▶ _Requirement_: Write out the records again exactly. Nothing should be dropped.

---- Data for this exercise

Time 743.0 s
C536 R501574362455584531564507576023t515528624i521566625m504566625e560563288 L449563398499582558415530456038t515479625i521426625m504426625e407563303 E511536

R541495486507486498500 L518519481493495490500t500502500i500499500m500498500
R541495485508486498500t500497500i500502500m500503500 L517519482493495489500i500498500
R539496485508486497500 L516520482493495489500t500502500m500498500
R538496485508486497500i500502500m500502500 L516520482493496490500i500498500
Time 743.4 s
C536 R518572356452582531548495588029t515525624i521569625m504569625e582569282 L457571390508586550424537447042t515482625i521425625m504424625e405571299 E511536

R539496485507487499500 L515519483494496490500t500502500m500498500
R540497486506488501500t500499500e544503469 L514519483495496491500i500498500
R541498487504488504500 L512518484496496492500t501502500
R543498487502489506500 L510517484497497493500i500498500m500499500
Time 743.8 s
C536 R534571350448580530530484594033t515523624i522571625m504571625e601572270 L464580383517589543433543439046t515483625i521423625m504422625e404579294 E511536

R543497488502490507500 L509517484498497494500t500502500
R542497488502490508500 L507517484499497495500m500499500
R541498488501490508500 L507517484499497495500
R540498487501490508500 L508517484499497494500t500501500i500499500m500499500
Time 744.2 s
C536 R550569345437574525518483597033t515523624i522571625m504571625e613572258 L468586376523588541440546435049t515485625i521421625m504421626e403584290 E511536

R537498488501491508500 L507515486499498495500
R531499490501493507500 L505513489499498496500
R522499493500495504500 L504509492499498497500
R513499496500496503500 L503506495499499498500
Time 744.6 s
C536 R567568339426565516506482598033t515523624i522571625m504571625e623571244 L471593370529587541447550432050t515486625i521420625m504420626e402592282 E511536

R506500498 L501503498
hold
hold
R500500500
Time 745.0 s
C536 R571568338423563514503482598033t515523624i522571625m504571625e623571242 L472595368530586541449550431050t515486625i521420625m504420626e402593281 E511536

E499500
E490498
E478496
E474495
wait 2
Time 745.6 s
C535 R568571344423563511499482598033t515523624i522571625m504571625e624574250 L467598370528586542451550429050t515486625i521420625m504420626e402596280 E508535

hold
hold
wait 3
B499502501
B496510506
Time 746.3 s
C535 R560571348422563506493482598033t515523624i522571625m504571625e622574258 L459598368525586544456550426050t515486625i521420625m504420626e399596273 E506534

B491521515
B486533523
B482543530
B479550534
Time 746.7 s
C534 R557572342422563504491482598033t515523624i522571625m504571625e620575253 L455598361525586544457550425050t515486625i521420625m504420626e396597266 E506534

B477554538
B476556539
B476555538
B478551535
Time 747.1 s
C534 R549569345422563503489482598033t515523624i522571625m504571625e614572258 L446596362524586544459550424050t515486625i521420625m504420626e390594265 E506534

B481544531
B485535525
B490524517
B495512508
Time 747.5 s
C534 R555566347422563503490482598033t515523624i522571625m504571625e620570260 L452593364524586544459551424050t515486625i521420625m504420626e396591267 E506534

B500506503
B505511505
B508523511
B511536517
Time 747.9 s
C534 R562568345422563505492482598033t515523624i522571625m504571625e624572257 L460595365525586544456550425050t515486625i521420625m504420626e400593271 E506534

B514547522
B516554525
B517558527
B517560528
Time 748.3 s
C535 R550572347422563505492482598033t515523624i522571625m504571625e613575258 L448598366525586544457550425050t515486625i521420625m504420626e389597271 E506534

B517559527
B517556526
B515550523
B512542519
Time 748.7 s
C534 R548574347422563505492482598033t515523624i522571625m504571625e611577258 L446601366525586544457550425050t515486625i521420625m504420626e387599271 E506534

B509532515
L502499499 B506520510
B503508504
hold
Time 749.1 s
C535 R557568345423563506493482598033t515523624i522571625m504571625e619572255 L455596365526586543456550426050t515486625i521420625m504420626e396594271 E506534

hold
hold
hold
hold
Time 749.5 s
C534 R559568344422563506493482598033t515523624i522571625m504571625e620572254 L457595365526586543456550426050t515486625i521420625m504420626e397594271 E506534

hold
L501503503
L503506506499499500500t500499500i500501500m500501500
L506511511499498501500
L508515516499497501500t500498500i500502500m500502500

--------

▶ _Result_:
Time 743.0 s
C536 R501574362455584531564507576023t515528624i521566625m504566625e560563288 L449563398499582558415530456038t515479625i521426625m504426625e407563303 E511536

R541495486507486498500 L518519481493495490500t500502500i500499500m500498500
R541495485508486498500t500497500i500502500m500503500 L517519482493495489500i500498500
R539496485508486497500 L516520482493495489500t500502500m500498500
R538496485508486497500i500502500m500502500 L516520482493496490500i500498500
Time 743.4 s
C536 R518572356452582531548495588029t515525624i521569625m504569625e582569282 L457571390508586550424537447042t515482625i521425625m504424625e405571299 E511536

R539496485507487499500 L515519483494496490500t500502500m500498500
R540497486506488501500t500499500e544503469 L514519483495496491500i500498500
R541498487504488504500 L512518484496496492500t501502500
R543498487502489506500 L510517484497497493500i500498500m500499500
Time 743.8 s
C536 R534571350448580530530484594033t515523624i522571625m504571625e601572270 L464580383517589543433543439046t515483625i521423625m504422625e404579294 E511536

R543497488502490507500 L509517484498497494500t500502500
R542497488502490508500 L507517484499497495500m500499500
R541498488501490508500 L507517484499497495500
R540498487501490508500 L508517484499497494500t500501500i500499500m500499500
Time 744.2 s
C536 R550569345437574525518483597033t515523624i522571625m504571625e613572258 L468586376523588541440546435049t515485625i521421625m504421626e403584290 E511536

R537498488501491508500 L507515486499498495500
R531499490501493507500 L505513489499498496500
R522499493500495504500 L504509492499498497500
R513499496500496503500 L503506495499499498500
Time 744.6 s
C536 R567568339426565516506482598033t515523624i522571625m504571625e623571244 L471593370529587541447550432050t515486625i521420625m504420626e402592282 E511536

R506500498 L501503498
hold
hold
R500500500
Time 745.0 s
C536 R571568338423563514503482598033t515523624i522571625m504571625e623571242 L472595368530586541449550431050t515486625i521420625m504420626e402593281 E511536

E499500
E490498
E478496
E474495
wait 2
Time 745.6 s
C535 R568571344423563511499482598033t515523624i522571625m504571625e624574250 L467598370528586542451550429050t515486625i521420625m504420626e402596280 E508535

hold
hold
wait 3
B499502501
B496510506
Time 746.3 s
C535 R560571348422563506493482598033t515523624i522571625m504571625e622574258 L459598368525586544456550426050t515486625i521420625m504420626e399596273 E506534

B491521515
B486533523
B482543530
B479550534
Time 746.7 s
C534 R557572342422563504491482598033t515523624i522571625m504571625e620575253 L455598361525586544457550425050t515486625i521420625m504420626e396597266 E506534

B477554538
B476556539
B476555538
B478551535
Time 747.1 s
C534 R549569345422563503489482598033t515523624i522571625m504571625e614572258 L446596362524586544459550424050t515486625i521420625m504420626e390594265 E506534

B481544531
B485535525
B490524517
B495512508
Time 747.5 s
C534 R555566347422563503490482598033t515523624i522571625m504571625e620570260 L452593364524586544459551424050t515486625i521420625m504420626e396591267 E506534

B500506503
B505511505
B508523511
B511536517
Time 747.9 s
C534 R562568345422563505492482598033t515523624i522571625m504571625e624572257 L460595365525586544456550425050t515486625i521420625m504420626e400593271 E506534

B514547522
B516554525
B517558527
B517560528
Time 748.3 s
C535 R550572347422563505492482598033t515523624i522571625m504571625e613575258 L448598366525586544457550425050t515486625i521420625m504420626e389597271 E506534

B517559527
B517556526
B515550523
B512542519
Time 748.7 s
C534 R548574347422563505492482598033t515523624i522571625m504571625e611577258 L446601366525586544457550425050t515486625i521420625m504420626e387599271 E506534

B509532515
L502499499 B506520510
B503508504
hold
Time 749.1 s
C535 R557568345423563506493482598033t515523624i522571625m504571625e619572255 L455596365526586543456550426050t515486625i521420625m504420626e396594271 E506534

hold
hold
hold
hold
Time 749.5 s
C534 R559568344422563506493482598033t515523624i522571625m504571625e620572254 L457595365526586543456550426050t515486625i521420625m504420626e397594271 E506534

hold
L501503503
L503506506499499500500t500499500i500501500m500501500
L506511511499498501500
L508515516499497501500t500498500i500502500m500502500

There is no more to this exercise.